Arthur Wong and Tam Chi Wai’s cinematography is impressive, with their camera following the action as closely as possible. Furthermore, with the combination of Ringo Cheung’s production design and Ng Bo Ling’s costumes, the presentation of the era is quite accurate, both in the slums and in the palace. Chi Wai Chan, Angie Lam and Marco Mak’s editing induces the film with a very fast pace, which also extends to the non-fighting scenes, in a tactic that heightens the entertainment aspect of the film even more.

Furthermore, most of the archetypical elements of the wuxia are here, as the film includes corrupt officials, beautiful women, fights in roofs, the naming of the techniques used, shaolin monks, and impressive entries by both the villains and the protagonists. Add to that some elements of slapstick humor, a bit of drama, and you have the backbone of a true wuxia.

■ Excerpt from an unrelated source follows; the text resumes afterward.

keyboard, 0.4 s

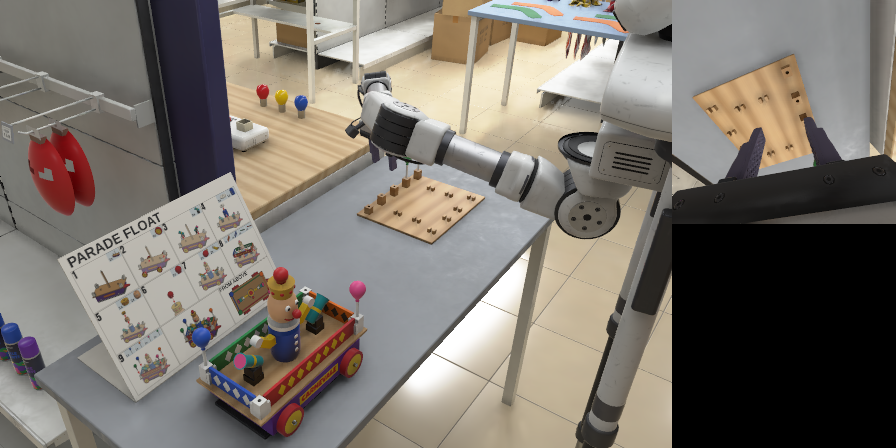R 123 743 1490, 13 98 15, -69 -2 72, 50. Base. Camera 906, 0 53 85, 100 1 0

However, what sets “Iron Monkey” apart is that the political comments are quite frequent and pointy, with the script highlighting the corruption of the officials and their neglect of their subjects in the harshest fashion. The scene where Cheng is wondering about a way to raise money to buy another position is a distinct sample of the fact, along with his practices, which show absolutely no concern about the living or dying of the people in the area, but also his employees.

As is usually the case in the category, the acting serves the action scenes, for the most part. However, it is definitely on a much higher level here, than it is usually the case. Donnie Yen is quite convincing as the father in distress, while Rongguang Yu as Iron Monkey emits kindness and dignity from every pore. Gorgeous Jean Wang as Miss Orchid provides the necessary female aspect with gusto. The ones who steal the show though are the villains, with James Wong appearing as sleazy as possible in the role of Governor Cheng, while Yen Shi-kwan is great in the archetypical role of the majestically evil, as Hin-hung. Lastly, Yuen Shun-yi as General Fox, the head of Cheng’s guard, is the mains source of comedy in the film, rather successfully.

“Iron Monkey” is a masterpiece of the genre (to say the least) and a film all fans of wuxia and martial arts in general should have in their collection. The release from Eureka is excellent, in both image and sound, while the extras are more than interesting, as they include interviews with almost the whole cast, and even martial arts exhibitions from Angie Tsang and Lee Fai.